А через месяц - моя очередь.
Эти два года. Ну, по-честному, положа руку на сердце. Вместо дико выпирающего наверх мещанства, я видела Восток, верблюдов, средние века, гаремную дичь, танцы племен, зори на вечных снегах, вьюги цветения и вьюги снежные. Бесконечное богатство. Я знаю, отсвет этих лет будет жив всю жизнь, взойдет еще многими урожаями. Я о них не жалею. Что было плохо, иногда очень плохо: два года без Вас- это засуха. Но, милая мама, я выходила не за буржуя с этикой и гладко-вылизанной прямой, как Leusen-Allee, линией поведения, а за сумасшедшего революционера. И в моей душе есть черные провалы, что тут врать.
И наша жизнь - как наша эпоха, как мы сами. От Балтики - до Новороссийска, от Камы - к апельсиновым аллеям Джелалабада. Нас судить нельзя, и самим нечего отчаиваться. Между нами, - совсем по секрету, - мы уже прошлое. Мы - долгие годы, предшествовавшие 18-му году, и мы Великий, навеки незабываемый 18 -й год…
Отлив надолго, пока пробитые за 3 года бреши не зарастут живым мясом будущего, пока на почве, унавоженной нашими мозгами, не подрастет новый, не рахитичный, не мещанский, не зиновьевский пролетариат.
А сейчас? Федя вчера сказал, прочитав почту, что, по-видимому, именно зиновьевское разложение партии, склока и подлое вычесывание частым гребнем всего высокого в революции, охватило и Москву, и всю Россию… нами добытую и завоеванную Россию. Но вот что: во всей немочи моего безверия, я знаю, что зиновьевский коммунизм, зиновьев ское ГПУ, наука и наука - не надолго, не навсегда. Мы - счастливые, мы видели Великую Красную, чистой, голой, ликующей навстречу смерти. Мы для нее умерли… какая же жизнь после нее, святой, мучительной, неповторимой. Стоит ли расточать силы на бешеную и мелочную борьбу с тем, что сейчас? Да, но… не всерьез и очень свысока. Гораздо важнее, чтобы наши грядущие, когда придет их час, нашли мемуары, нашли папины книги, - чтобы они начали там, где мы кончили в день нашей демобилизации, в день, когда перестали стрелять и начали торговать, потому что весь мир против нас - иначе нельзя, иначе - реакция Кавеньяка…

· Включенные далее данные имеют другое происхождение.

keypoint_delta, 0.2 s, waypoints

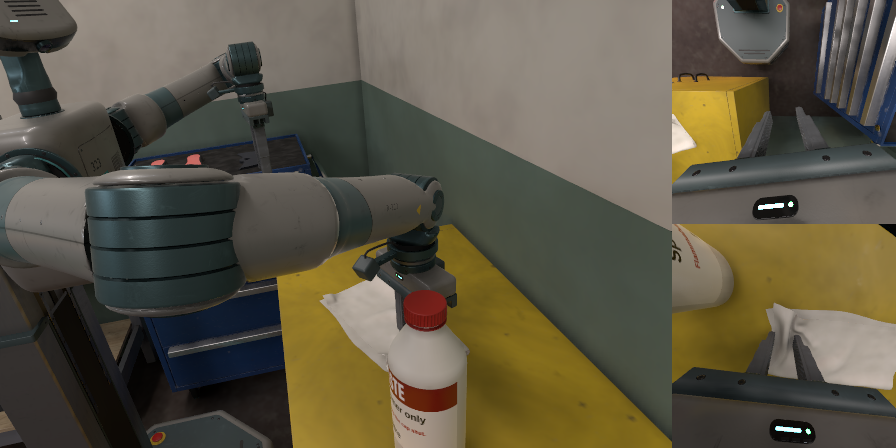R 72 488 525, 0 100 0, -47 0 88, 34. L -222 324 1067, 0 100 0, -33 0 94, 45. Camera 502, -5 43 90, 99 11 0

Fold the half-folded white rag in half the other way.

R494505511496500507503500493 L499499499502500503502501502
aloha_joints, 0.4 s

Ф. - но об Эф. Эф. - лично. Он по-своему, с плутнями, с неким лицемерием делал так, чтобы нас не растоптал отовсюду прущий беспартийный мерзавец с публичным домом, Мариинкой и романовской деньгой между скул. Втыкаемые в него перья причиняют нам обоим невыразимую боль…
Если бы Вы видели, как Ф. плакал над последним маминым письмом, Вы бы, с одной стороны, не мучили, а с другой (папа и Гога) не молчали бы.

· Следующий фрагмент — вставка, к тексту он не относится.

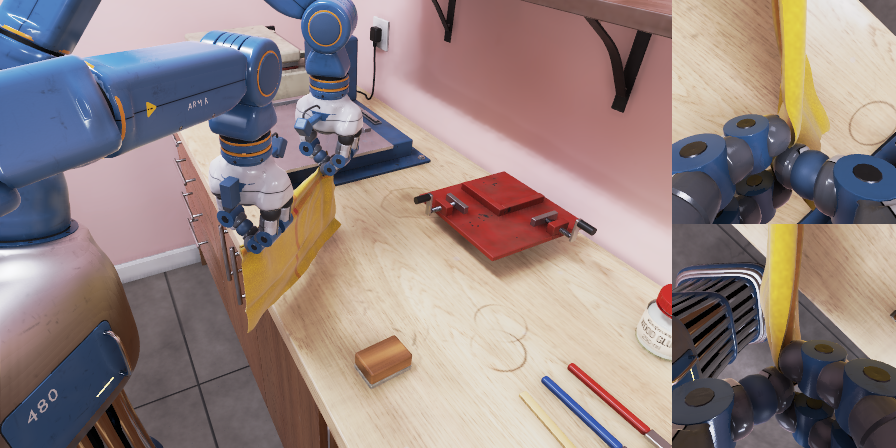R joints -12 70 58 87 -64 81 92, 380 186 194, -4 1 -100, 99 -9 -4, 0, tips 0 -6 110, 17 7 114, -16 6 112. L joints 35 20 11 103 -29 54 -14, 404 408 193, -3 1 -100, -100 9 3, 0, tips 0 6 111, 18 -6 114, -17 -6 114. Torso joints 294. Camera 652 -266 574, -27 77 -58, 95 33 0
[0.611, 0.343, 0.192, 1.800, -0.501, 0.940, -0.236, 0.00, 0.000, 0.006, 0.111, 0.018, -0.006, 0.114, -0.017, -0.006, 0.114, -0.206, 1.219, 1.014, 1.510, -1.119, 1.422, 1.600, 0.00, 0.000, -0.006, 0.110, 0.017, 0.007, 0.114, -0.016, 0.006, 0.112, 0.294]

Мы с ним оба делали в жизни черное, оба вылезали из грязи и 'перепрыгивали через тень'…
Еду в первых числах марта.
На границе пожар. Англичане, связав Афганистан договором, жгут, режут, бросают бомбы на стада, маленькие поля племен, устроенные в скалах. РСФСР, откликнись, великая, могучая и щедрая, помоги им. Все это нетерпение, надежды, стыд за свои глупости - Ф. укладывает столбиками в шифровки доходят ли они куда-нибудь?
Девочку Гумилева возьмите. Это сделать надо, я помогу. Если бы перед смертью его видела - все ему простила бы, сказала бы правду, что никого не любила с такой болью, с таким желанием за него умереть, как его, поэта, Гафиза, урода и мерзавца. Вот и все. Если бы только маленькая была на него похожа.

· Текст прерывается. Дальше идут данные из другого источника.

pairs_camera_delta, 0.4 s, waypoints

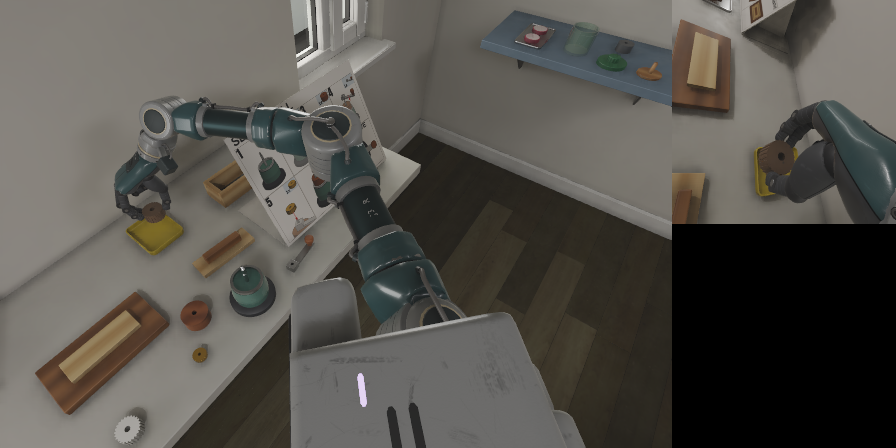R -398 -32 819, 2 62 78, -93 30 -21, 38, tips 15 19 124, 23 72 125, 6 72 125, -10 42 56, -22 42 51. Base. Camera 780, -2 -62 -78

Мои милые, я так ясно и весело предчувствую, сколько мы еще с Вами вместе наделаем. О НЭП, ведь мы не какой-нибудь, а восемнадцатый год. Ну все.
Ярмош - хороший парень, ему помогите, конечно, но откровенностей - не надо.
Обуян жаждой устроить свое пролетарское гнездо на хребте всех роскошей, взятых у прошлого новым классом-господином, будет хапать, где только возможно хапнуть, будет жрать конкурентов из интеллигенции и 'красных купцов'.
Вот и все. Ждите легко еще месяц - это немного.